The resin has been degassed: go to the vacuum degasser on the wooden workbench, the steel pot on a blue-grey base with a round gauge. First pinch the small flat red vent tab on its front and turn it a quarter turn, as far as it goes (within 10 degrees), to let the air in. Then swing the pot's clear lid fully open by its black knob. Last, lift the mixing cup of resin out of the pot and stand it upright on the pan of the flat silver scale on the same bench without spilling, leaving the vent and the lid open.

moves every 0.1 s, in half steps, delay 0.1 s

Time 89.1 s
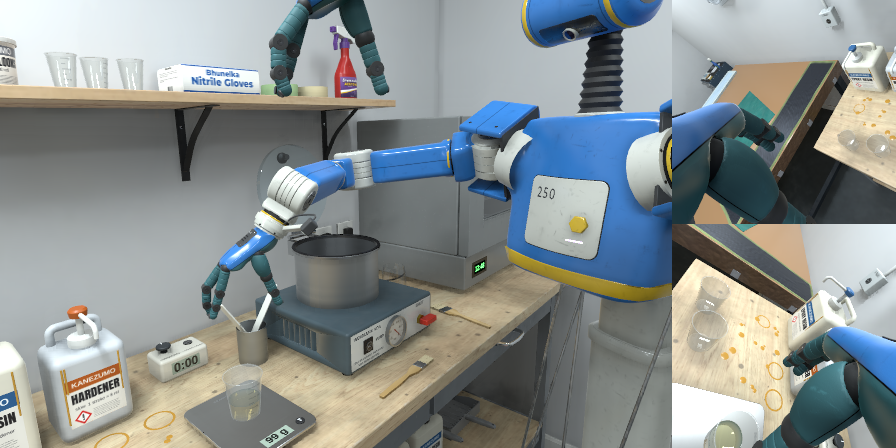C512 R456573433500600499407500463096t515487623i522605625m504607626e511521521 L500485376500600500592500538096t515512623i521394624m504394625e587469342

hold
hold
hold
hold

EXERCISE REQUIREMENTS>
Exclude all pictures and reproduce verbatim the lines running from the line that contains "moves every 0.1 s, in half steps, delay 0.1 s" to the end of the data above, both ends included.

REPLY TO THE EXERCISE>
moves every 0.1 s, in half steps, delay 0.1 s

Time 89.1 s
C512 R456573433500600499407500463096t515487623i522605625m504607626e511521521 L500485376500600500592500538096t515512623i521394624m504394625e587469342

hold
hold
hold
hold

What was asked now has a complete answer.